5 months ago, I decided to see a therapist because of some underlying issues that I was facing (of which I came in to talk about anxiety attacks instead). I had been isolating myself inside my room for days then.. and would only leave the room to get food, go to the toilet etc. The real reason is because I felt like no one could accept the real me if they knew who I really am. I portray to the world a pious person and it was reflected in my speech and clothing mostly. But little do people know that I was struggling with attractions to my friend then. I was confused with my feelings and why I felt so intensely towards her. How do you reconcile the religious facade and at the same time contradicting my values for having those thoughts and feelings? I don’t believe anyone can because for myself, I hold strongly to my beliefs but my needs say otherwise.
Turns out, my therapist left and then my mom started her drama after a year long of ..no dramas. I was not able to even bid my old therapist farewell for her kindness. I had strong transference with her in just a couple of sessions because she reminded me of another person I had intense feelings for back in A. My objectives for therapy then changed immediately to focus mostly on the toxic relationship I have with my mother.
The work done with my current therapist is mostly on how I can learn to live authentically even around my mother. I’ve had anger issues which I never addressed till then. Therapy with the current therapist really felt like how it should feel like in therapy because there is no transference so far, and that I never had someone who was able to sit with me whilst I grieved. I’m used to holding back tears and biting my lips just to put up a brave front to everyone. Yet, inside I was slowly crumbling. Being able to just be brutally honest with someone who has shown a lot of empathy, support and given me the space to air my anger, annoyances, destructive thoughts.. is not what I expected to find in therapy. That is something I treasure greatly because I have yet to find a friend (except the one in A) who could do that.

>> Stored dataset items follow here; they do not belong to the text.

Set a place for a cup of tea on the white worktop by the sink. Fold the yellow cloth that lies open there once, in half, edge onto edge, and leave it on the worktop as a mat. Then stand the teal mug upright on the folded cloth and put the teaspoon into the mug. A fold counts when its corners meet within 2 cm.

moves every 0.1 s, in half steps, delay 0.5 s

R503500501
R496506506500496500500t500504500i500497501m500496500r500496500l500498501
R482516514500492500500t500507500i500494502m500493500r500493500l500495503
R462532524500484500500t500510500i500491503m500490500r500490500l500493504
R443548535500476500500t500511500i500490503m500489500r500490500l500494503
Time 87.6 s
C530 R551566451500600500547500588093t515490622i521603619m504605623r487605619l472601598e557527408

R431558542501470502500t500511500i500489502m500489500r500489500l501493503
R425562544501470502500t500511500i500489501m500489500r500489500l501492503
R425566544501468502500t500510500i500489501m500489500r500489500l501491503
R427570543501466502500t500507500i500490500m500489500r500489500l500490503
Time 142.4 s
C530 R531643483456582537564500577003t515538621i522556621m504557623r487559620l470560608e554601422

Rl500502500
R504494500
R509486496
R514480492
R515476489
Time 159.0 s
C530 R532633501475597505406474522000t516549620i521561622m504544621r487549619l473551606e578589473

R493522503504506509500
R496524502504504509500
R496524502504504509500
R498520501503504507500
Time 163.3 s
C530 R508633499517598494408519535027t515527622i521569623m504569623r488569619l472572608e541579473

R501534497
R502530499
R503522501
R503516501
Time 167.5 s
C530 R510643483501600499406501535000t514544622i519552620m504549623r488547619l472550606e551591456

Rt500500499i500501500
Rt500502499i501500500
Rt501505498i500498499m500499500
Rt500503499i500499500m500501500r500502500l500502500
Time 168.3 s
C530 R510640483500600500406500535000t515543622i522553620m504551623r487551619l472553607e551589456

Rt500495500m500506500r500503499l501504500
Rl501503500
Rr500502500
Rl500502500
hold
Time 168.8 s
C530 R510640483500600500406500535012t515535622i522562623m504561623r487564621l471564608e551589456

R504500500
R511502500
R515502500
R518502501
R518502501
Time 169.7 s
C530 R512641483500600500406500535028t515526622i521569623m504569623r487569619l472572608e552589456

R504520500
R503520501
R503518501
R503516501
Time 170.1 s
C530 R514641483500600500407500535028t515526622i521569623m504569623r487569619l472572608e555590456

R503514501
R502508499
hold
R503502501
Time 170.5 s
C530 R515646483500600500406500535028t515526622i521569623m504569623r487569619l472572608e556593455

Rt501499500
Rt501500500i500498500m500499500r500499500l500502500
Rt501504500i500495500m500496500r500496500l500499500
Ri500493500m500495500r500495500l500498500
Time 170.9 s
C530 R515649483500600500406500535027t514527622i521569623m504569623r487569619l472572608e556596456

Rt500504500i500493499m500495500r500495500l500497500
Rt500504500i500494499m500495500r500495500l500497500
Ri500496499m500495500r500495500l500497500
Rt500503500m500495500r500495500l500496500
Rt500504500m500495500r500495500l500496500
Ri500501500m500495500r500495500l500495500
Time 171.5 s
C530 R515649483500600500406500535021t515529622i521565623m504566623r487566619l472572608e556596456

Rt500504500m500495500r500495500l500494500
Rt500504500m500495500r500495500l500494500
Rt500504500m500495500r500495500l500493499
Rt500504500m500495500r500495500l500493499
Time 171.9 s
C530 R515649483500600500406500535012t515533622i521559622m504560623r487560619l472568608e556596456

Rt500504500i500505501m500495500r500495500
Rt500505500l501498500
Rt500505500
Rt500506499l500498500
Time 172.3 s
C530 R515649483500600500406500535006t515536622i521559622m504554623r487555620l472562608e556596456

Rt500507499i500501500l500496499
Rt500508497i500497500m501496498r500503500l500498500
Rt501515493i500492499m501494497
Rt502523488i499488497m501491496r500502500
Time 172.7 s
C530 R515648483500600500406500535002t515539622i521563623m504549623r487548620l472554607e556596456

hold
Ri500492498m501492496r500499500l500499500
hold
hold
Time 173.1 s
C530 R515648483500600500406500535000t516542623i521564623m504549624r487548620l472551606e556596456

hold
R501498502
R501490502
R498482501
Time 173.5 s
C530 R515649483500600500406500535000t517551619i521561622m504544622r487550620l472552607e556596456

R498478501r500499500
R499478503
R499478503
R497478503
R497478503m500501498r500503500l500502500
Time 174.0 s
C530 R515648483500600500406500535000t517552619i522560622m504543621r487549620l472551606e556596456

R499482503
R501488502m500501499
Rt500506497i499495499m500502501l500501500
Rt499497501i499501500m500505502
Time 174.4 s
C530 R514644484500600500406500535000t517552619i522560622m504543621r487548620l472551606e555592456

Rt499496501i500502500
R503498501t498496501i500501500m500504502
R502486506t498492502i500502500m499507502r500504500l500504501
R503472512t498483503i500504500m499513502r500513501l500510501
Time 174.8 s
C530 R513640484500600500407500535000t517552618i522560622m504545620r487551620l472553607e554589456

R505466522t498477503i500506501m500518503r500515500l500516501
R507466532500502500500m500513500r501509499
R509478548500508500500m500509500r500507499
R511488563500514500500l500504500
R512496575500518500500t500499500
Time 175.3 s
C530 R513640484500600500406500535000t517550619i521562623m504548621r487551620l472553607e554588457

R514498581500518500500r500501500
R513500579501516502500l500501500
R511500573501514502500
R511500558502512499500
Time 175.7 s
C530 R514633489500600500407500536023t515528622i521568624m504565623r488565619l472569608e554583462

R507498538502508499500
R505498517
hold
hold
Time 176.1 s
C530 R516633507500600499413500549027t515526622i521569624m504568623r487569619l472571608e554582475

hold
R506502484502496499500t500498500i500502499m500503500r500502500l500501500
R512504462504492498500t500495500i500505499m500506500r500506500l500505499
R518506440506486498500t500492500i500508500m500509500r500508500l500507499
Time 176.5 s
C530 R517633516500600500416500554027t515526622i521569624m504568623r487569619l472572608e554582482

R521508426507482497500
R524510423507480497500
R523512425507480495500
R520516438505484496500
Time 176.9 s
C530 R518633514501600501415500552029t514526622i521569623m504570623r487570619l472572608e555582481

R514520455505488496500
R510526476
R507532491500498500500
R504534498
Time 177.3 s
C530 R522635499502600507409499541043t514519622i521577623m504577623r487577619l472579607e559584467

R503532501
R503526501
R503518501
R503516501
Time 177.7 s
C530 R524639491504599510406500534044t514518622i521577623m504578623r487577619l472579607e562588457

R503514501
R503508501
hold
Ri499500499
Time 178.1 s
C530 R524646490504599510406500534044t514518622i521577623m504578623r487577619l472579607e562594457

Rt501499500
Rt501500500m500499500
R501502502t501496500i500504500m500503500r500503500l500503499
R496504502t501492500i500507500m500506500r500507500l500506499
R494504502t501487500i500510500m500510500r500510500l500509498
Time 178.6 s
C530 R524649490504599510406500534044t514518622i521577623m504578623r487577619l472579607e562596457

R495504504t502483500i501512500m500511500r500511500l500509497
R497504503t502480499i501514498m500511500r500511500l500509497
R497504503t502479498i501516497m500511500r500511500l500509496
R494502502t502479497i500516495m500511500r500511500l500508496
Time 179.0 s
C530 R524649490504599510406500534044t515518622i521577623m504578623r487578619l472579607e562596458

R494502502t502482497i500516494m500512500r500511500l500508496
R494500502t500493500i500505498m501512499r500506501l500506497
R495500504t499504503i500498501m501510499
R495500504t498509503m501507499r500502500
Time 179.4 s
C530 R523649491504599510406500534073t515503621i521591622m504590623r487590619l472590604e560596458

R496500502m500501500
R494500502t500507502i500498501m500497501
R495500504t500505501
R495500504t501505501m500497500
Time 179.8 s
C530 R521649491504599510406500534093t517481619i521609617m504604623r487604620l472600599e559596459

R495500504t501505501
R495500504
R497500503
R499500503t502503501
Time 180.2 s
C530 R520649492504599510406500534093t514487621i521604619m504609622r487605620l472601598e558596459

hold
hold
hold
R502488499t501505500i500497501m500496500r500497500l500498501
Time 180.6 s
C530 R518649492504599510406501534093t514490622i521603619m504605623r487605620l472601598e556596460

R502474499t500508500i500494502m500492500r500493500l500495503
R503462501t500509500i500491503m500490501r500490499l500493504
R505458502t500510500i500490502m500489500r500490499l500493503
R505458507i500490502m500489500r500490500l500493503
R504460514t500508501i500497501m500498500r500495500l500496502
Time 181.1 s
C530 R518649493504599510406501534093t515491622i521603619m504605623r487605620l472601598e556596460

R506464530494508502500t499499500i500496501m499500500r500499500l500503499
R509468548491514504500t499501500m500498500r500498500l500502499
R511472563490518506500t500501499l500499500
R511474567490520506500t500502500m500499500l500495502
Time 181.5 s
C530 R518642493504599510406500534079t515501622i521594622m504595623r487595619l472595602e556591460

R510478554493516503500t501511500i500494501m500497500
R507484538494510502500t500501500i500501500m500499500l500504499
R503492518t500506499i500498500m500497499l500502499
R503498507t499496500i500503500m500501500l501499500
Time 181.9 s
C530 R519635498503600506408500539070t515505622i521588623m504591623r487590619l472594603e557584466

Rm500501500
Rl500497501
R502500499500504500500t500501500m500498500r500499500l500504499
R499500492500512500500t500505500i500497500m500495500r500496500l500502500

If there’s one thing I miss tremendously, would definitely be going to therapy. I grew up not being able to express how I felt and therapy is like a relief to my soul when I could say whatever I felt and not feel afraid of being judged. I told my therapist that I am grateful that she has made the environment safe and non-judgmental. No raised eyebrows, or “How could you say that?” expression on the face. Thank you my dear therapist. We have a weird relationship because I don’t know who she is and yet I was more open to her than I am with my bestie of 20 over years. Going for therapy gives me the jitters no matter how many sessions I’ve gone and yet I always find myself back on her couch. That 1 hr sessions have a greater impact on me than turning to some friends to ask for advice when I was in need of one. How powerful!
I still have a lot of work to do and I know the reality is that, I need to find another therapist back home even though I really hate having to go through that jitters on the first day of session. I am not financially stable yet so I’ll most likely wait for a year before I actually find one. One of the best experiences I had to be honest!